Exhibit B-1
EXECUTION COPY
Amendment No. 1, dated as of December 31, 1996, to
Stock Purchase Agreement, dated as of September 7, 1996,
("Original Agreement"), among Xxxxxx Energy Corporation, a
Delaware Corporation (the "Company"), GPU International, Inc. a
Delaware corporation formerly known as Energy Initiatives, Inc.
("GPUI"), and Xxxxxxx Xxxxxx ("Xxxxxx"), as assignee of Allstate
Insurance Company and Allstate Life Insurance Company
(collectively, "Allstate").
WHEREAS, pursuant to the Original Agreement, GPUI has
prior to the date hereof purchased 906 shares of Class D Voting
Common and 1,894 shares of Class C Non-Voting Common of the
Company;
WHEREAS, pursuant to the Original Agreement, Allstate
has prior to the date hereof purchased 750 shares of Series E
Common (the "Series E Shares") from the Company;
WHEREAS, pursuant to a Stock Purchase Agreement dated
as of August 27, 1996, Xxxxxx purchased from Allstate the Series
E Shares and all 2,500 shares of Series A Preferred owned by
Allstate, and assumed all of Allstate's obligations under the
Original Agreement;
WHEREAS, the Original Agreement requires GPUI to
purchase 573 additional shares of Class C Non-Voting Common and
27 additional shares of Class D Voting Common, and Xxxxxx (as
successor in interest to Allstate) to purchase an additional 250
shares of Class E Common;
WHEREAS, the parties now desire to amend the Original
Agreement in order to (i) reduce to 191 and 9 the number of
shares of Class C Non-Voting Common and Class D Voting Common,
respectively, which GPUI is obligated to purchase; (ii) reduce to
83 1/3 the aggregate number of Class E Shares which Xxxxxx is
obligated to purchase; and (iii) extend to December 31, 1996 the
date on which such purchases from the Company are to be made.
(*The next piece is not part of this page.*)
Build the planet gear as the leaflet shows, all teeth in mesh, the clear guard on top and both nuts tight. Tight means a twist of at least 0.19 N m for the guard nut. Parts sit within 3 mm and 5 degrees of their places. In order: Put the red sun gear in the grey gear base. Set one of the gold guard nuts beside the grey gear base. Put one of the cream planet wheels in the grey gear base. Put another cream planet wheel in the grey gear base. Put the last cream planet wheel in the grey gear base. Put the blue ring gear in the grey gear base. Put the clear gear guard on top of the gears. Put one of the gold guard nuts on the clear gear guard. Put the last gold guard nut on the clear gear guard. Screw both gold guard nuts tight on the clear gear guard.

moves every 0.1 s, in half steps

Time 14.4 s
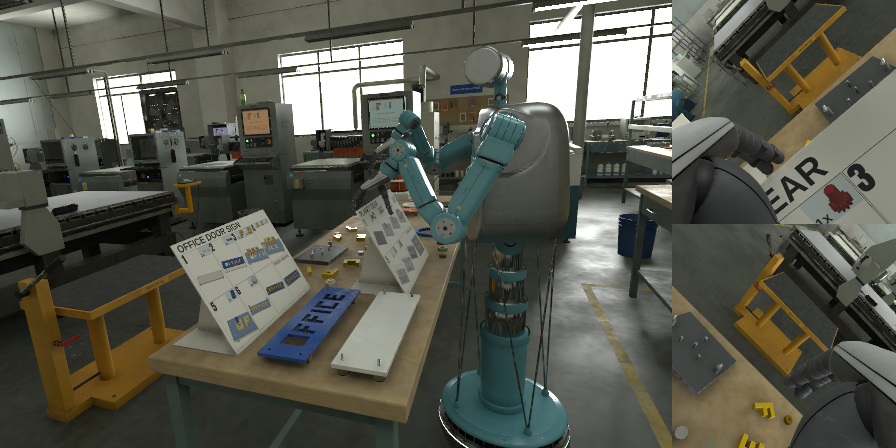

NOW THEREFORE, in consideration of the premises for
other good and valuable consideration, receipt of which is hereby
acknowledged, the parties agree as follows:
1. Definitions. Terms used herein and not otherwise
defined have the meaning set forth in the Original Agreement.
2. Amendments to Original Agreement.
(a) Clauses (i) and (ii) of Section 1.01 of the
Original Agreement are hereby amended in their entirety to read
as follows:
(i) GPUI agrees to purchase from the
Company, and the Company agrees to sell to GPUI, a
total of 915 shares of Class D Voting Common and 2,085
shares of Class C Non-Voting Common for an aggregate
purchase price of $7,500,000, or $2,500 per share. Of
such shares, GPUI agrees to purchase from the Company,
and the Company agrees to sell to GPUI, on the date
hereof, 824 shares of Class D Voting Common and 176
shares of Class C Non-Voting Common (the "EII Initial
Shares"), for an aggregate purchase price of $2,500,000
(the "EII Initial Contribution") and GPUI agrees to
purchase from the Company, and the Company agrees to
sell to GPUI, on the dates specified in Article II
hereof (but subject to Section 2.04 hereof), a total of
1,909 shares of Class C Non-Voting Common and 91 shares
of Class D Voting Common (collectively, the "EII
Subscription Shares" and, together with the EII Initial
Shares, the "EII Shares"), for an aggregate purchase
price of $5,000,000; and
(ii) Xxxxxx, as successor to the
Institutional Investor, and Xxxxxx, as successor to the
Other Institutional Investor, agrees to purchase from
the Company, and the Company agrees to sell to Xxxxxx,
as successor to the Institutional Investor, and Xxxxxx,
as successor to the Other Institutional Investor, on
the dates specified in Article II hereof (but subject
to Section 2.04 hereof), an aggregate of 556-1/3 shares
and 277 shares, respectively, of Class E Common (the
"Investor Subscription Shares") for an aggregate
purchase price of $1,390,833.33 and $692,500,
respectively, or $2,500 per share.
(b) The date "July 1, 1996" in Sections
2.01(a)(i) and 2.02(a)(i) is deleted and the date "December 31,
1996" inserted in its place.
(c) The row beginning "July 1, 1996" in Exhibit B
is amended in its entirety to read as follows:
Xxxxxx (as Xxxxxx (as
successor to successor to
GPUI Institutional Other Institut-
GPUI (Class C (Class D Investor) ional Investor)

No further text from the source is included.